それはさておき・・・更に小滝をいくつか通過して、岩盤状とガレをどんどん通過。水流の多い方へ向かって行くと、灌木の藪の中に突入するが、明瞭な踏み跡が続いていた。前からこんなに明瞭な踏み跡があったろうか?更に、稜線直下では例によってハイマツの枝がが切られていた。ピークまではかなりご丁寧にハイマツの枝が刈り払われており、明確な踏み跡になっていて、以前よりずっと楽にピークに到着した。ピークから西方向はそれほどはっきりとした踏み跡ではなかったので、明らかに沢屋により道が造成されたものと思われる。
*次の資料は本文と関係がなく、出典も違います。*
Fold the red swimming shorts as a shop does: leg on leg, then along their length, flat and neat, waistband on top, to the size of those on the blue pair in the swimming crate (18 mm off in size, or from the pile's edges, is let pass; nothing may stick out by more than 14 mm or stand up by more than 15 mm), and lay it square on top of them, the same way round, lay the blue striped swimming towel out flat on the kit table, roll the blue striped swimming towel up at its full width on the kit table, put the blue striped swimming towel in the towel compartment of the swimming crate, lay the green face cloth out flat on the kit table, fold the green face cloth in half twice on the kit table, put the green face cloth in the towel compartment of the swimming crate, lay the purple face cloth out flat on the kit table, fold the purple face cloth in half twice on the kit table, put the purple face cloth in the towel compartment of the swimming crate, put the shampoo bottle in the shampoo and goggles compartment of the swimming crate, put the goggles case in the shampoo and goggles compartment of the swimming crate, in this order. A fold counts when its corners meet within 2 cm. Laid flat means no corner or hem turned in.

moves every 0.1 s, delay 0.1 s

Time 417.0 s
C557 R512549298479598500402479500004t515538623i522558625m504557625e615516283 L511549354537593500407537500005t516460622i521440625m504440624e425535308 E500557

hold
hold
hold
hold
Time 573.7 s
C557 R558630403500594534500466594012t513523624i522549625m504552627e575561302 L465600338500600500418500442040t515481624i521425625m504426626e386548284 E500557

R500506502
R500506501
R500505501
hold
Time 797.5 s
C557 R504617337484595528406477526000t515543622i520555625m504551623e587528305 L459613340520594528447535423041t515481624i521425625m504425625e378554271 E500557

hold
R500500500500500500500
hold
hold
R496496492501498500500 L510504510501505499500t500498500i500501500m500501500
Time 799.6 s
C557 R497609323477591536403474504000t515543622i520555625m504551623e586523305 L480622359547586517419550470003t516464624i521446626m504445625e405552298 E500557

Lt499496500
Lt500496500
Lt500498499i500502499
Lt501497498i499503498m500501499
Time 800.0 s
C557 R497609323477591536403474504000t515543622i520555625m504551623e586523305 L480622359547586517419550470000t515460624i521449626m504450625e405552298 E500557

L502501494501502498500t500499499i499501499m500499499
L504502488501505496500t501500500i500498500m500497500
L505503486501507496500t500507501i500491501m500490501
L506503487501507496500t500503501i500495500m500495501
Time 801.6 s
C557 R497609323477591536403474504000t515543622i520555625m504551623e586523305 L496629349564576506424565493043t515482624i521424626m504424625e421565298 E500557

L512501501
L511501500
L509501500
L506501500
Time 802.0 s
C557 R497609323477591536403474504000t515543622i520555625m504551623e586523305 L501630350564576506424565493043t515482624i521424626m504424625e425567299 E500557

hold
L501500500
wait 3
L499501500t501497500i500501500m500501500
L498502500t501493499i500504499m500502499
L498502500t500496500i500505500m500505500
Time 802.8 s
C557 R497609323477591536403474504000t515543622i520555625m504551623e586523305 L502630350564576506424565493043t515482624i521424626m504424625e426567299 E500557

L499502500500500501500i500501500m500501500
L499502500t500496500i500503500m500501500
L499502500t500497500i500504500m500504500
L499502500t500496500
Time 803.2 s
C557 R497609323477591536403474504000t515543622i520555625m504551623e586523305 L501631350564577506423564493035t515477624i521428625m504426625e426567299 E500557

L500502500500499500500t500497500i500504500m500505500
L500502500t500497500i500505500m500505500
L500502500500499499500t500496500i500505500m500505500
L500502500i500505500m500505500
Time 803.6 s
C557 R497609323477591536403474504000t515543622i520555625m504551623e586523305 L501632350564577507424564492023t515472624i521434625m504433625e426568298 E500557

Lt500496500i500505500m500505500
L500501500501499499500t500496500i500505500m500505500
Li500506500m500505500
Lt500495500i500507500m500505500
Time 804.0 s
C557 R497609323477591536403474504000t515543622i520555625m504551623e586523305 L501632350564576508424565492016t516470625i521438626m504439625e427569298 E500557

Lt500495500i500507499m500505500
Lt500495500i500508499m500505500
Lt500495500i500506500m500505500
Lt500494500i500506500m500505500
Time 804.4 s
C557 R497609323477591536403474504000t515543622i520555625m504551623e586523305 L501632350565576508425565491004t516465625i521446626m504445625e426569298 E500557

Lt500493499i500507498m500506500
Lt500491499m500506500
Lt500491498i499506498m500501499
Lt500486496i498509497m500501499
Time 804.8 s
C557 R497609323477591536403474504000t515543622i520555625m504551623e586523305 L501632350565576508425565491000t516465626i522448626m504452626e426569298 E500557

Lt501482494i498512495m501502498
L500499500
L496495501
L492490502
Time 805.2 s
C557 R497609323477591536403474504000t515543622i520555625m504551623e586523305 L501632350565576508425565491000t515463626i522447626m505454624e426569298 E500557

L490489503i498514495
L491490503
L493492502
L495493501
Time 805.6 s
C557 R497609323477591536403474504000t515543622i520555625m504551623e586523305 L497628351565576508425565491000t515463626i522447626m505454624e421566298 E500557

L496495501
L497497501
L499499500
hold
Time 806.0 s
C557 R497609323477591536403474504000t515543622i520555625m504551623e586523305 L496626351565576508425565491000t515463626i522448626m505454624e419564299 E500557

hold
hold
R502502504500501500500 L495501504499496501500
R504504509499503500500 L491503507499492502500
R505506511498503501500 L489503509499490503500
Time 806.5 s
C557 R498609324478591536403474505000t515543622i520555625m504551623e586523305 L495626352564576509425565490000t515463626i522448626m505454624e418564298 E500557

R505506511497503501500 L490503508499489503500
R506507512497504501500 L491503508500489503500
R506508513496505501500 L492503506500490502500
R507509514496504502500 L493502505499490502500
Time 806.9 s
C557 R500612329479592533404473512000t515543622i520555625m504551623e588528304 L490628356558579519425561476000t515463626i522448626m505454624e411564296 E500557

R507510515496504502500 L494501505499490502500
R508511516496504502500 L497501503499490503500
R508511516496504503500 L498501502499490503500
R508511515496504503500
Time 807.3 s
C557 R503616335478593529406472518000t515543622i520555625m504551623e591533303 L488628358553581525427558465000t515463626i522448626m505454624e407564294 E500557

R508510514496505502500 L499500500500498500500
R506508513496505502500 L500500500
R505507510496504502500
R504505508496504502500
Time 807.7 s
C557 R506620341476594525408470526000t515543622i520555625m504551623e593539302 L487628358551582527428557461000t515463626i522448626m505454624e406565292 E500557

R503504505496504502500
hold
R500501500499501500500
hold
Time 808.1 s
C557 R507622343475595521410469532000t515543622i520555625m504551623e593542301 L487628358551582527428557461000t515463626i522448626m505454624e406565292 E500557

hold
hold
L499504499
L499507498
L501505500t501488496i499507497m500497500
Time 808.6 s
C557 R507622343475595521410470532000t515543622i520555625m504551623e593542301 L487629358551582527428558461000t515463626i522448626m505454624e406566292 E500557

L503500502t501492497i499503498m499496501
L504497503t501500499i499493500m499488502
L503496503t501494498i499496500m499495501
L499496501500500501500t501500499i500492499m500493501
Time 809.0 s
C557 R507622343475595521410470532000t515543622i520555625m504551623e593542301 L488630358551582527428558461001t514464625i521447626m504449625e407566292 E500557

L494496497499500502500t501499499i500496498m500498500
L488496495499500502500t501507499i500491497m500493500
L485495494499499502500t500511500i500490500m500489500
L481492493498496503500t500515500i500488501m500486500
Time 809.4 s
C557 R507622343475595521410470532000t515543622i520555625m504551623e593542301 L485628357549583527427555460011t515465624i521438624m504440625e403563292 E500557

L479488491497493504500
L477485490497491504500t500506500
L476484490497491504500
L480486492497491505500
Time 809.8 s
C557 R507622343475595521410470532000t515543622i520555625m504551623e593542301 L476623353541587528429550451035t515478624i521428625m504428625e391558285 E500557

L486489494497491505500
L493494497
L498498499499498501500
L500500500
何度も言うが、ハイマツ漕ぎが嫌なら沢屋など止めてしまえ。
天気は良く、展望は抜群だ。先日、戸蔦別六ノ沢が土砂に埋もれてしまったという情報があったが、その原因と思われる崩壊地が正面にはっきりと見える。
前回同様、少し西に移動してから南面直登沢に下る。この沢を通るのは3回目だけど、途中に印象に残る物は本当に何もない。順層で簡単で印象に残らない滑滝をばんばん下る。 970 二股に出ると、噂には聞いていたが、想像以上のデブリがたまっていた。この二股周辺はもっと鬱蒼としたイメージだったが、周囲の樹木がなぎ倒されたのか、妙に開けた雰囲気なっていた。
少し下流に快適な天場があるはずなので、行ってみるが、砂浜は削られ、倒木もたまっていて、スペースが無くなっていた。仕方がないので上流へ戻り、カムイ岳南面直登沢の少し上流のわずかなスペースに天張った。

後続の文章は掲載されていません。